Fellow citizens of the United States, the threat of unhallowed disunion, the names of those once respected by whom it is uttered, the array of military force to support it, denote the approach of a crisis in our affairs on which the continuance of our unexampled prosperity, our political existence, and perhaps that of all free governments may depend. The conjuncture demanded a free, a full, and explicit enunciation, not only of my intentions, but of my principles of action; and as the claim was asserted of a right by a state to annul the laws of the Union, and even to secede from it at pleasure, a frank exposition of my opinions in relation to the origin and form of our government and the construction I give to the instrument by which it was created seemed to be proper.
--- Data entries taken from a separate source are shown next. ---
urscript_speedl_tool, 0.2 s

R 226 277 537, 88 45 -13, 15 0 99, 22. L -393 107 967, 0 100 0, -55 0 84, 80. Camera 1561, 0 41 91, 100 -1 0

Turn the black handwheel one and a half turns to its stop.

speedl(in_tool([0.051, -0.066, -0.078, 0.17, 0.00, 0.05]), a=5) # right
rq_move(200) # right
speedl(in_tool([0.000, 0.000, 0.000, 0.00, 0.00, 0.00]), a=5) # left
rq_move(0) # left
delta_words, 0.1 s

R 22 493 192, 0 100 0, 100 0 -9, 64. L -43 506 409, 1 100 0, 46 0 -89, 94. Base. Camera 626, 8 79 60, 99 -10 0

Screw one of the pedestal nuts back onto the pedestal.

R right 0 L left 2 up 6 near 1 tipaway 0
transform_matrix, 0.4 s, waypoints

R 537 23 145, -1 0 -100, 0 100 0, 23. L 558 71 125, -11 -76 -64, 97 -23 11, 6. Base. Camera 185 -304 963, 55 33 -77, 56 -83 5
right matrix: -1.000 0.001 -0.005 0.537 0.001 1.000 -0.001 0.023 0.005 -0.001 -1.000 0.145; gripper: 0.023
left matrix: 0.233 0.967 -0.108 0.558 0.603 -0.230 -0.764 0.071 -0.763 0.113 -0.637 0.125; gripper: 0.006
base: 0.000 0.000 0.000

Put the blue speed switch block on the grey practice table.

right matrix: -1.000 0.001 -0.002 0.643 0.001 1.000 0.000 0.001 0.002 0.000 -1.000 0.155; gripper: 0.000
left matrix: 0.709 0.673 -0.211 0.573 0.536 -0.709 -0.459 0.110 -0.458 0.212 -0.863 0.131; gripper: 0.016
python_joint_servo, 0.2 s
Having the fullest confidence in the justness of the legal and constitutional opinion of my duties which has been expressed, I rely with equal confidence on your undivided support in my determination to execute the laws, to preserve the Union by all constitutional means, to arrest, if possible, by moderate and firm measures the necessity of a recourse to force; and if it be the will of Heaven that the recurrence of its primeval curse on man for the shedding of a brother’s blood should fall upon our land, that it be not called down by any offensive act on the part of the United States....

Footnotes
  1. 1. Article VI.
  2. 2. “The excise law in Pennsylvania” referred to the federal whiskey tax that led to the Whiskey Rebellion (1794). For the embargo law, see Document 13. The carriage tax, passed by Congress in 1794, was thought by some to be a direct tax and, as such, unconstitutional because not apportioned among the several states, as the Constitution requires (Article I, section 2). In Hylton v. United States (1796), the Supreme Court decided that the carriage tax was not a direct tax.
  3. 3. Articles of Confederation, Article XIII.